Integration and objectivity

Integration, which is derived from Jungian psychology, is often thought of either as a therapeutic model or as a model of personal growth. However, in Middle Way Philosophy it can be combined with the Middle Way to create a criterion for objectivity. Here it must be borne in mind that the objectivity we are talking about is incremental (see objectivity page).

Science and philosophy have been in the habit of absolutising objectivity, but the point when objectivity appears for a flesh and blood creature is at the point of judgement. We always judge between alternatives, some of which may be better than others, but none is absolutely right. At the point where we judge, some of the possible alternatives will address conditions better than others. One way of understanding how they do this is by avoiding metaphysics (which will be discussed on another page). However, one can also apply the integration model to judgement to assert that a more integrated judgement will be a better judgement.

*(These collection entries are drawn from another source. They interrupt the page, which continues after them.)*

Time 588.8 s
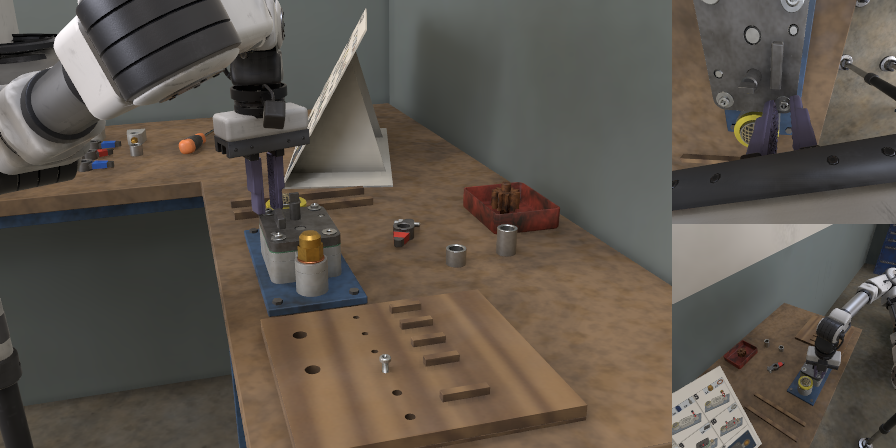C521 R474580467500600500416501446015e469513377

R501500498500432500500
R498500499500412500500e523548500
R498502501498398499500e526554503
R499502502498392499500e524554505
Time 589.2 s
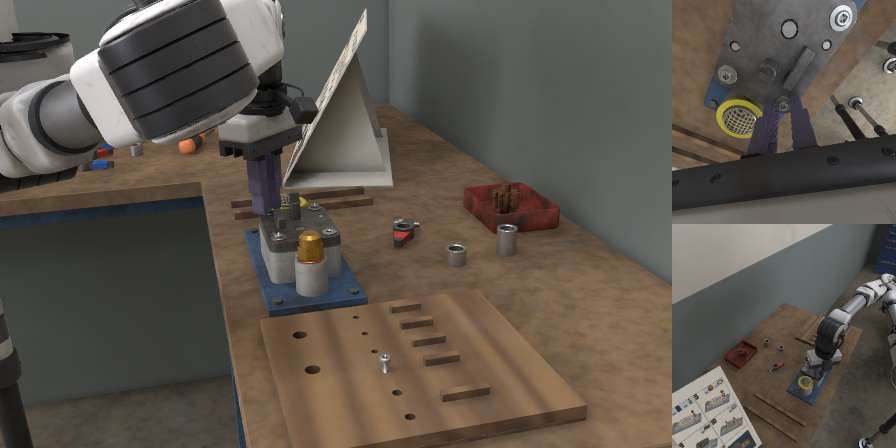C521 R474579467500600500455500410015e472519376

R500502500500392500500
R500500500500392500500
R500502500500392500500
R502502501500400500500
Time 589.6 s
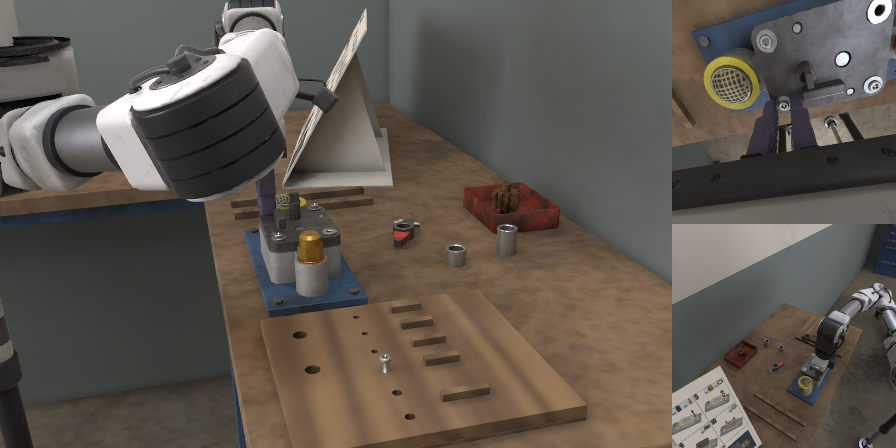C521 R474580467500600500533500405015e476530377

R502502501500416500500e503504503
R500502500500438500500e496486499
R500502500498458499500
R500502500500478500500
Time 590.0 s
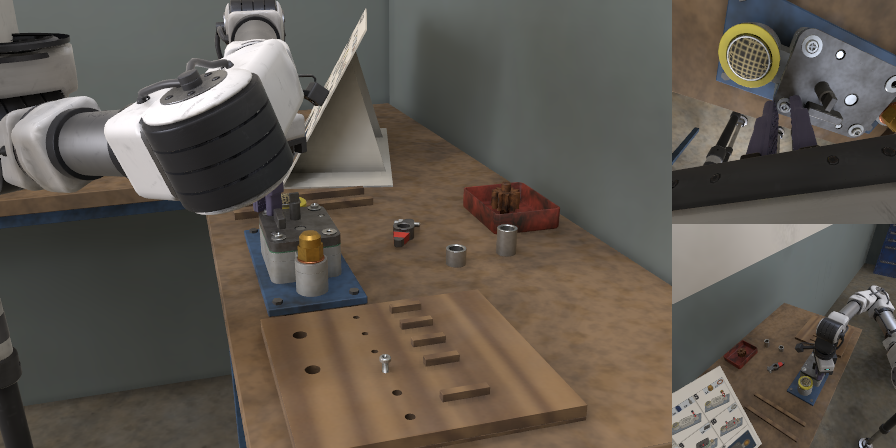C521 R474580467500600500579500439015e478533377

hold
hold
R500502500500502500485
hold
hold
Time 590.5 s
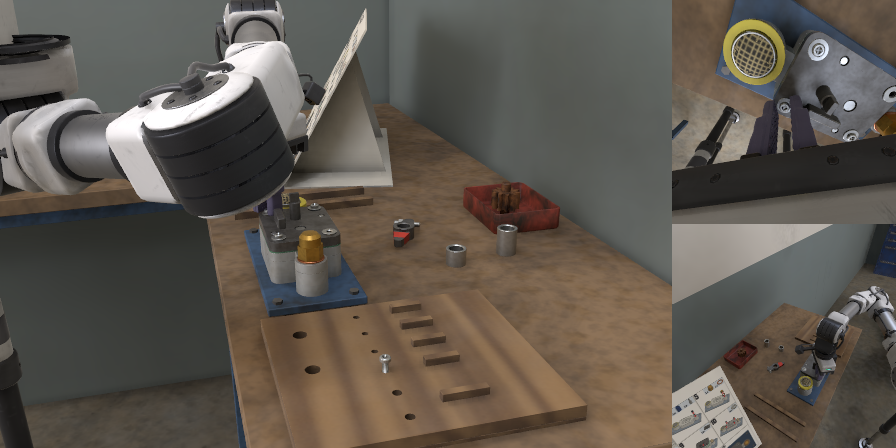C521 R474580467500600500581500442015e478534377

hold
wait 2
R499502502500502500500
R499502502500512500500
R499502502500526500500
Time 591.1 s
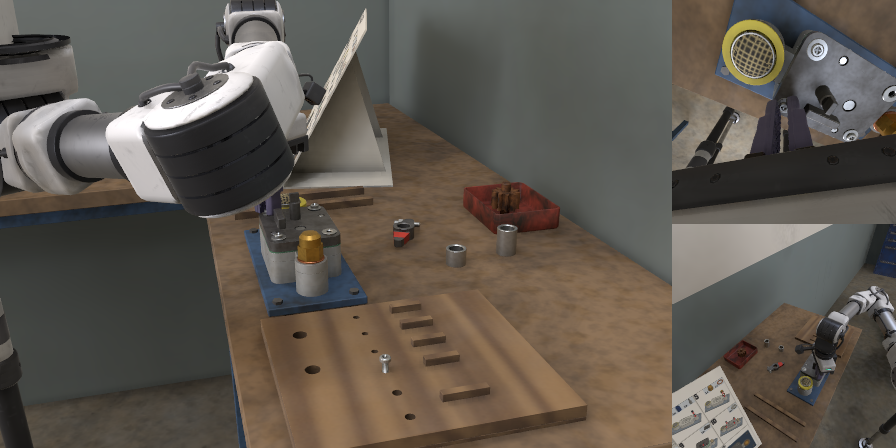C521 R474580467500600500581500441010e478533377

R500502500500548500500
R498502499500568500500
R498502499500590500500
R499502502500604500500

The level of integration that is applied to judgements is integration of belief. There are two ways of judging integration of belief that need to be applied simultaneously. Our beliefs are, on the one hand, coherent representations, and on the other, fallible models that may be compared to other possible beliefs. We can assess them both by checking that they are consistent with our other beliefs (including beliefs about things we have observed), and by checking that we are open to alternative possible beliefs and that no equally helpful ones are available. For example, if I am considering the belief that my cat has been kidnapped by reptilians, this may be consistent with the disappearance of my cat and with conspiracy theories about reptilians. However, if I am open to alternative explanations I will probably recognise that there are much better explanatory hypotheses about why my cat has disappeared, such as that it has got stuck up a tree, been invited into someone else’s house etc. The belief that my cat had been kidnapped by reptilians would not be a very integrated belief, because there would be lots of other pressing alternative beliefs. The alternative beliefs would be even more pressing if the belief was not even coherent with other evidence (e.g. if a neighbour had told me he saw the cat stuck up a tree). I would have to be in a pretty rigid, intractable state of mind to continue to maintain this belief, with my belief tightly armour-plated against the opposition.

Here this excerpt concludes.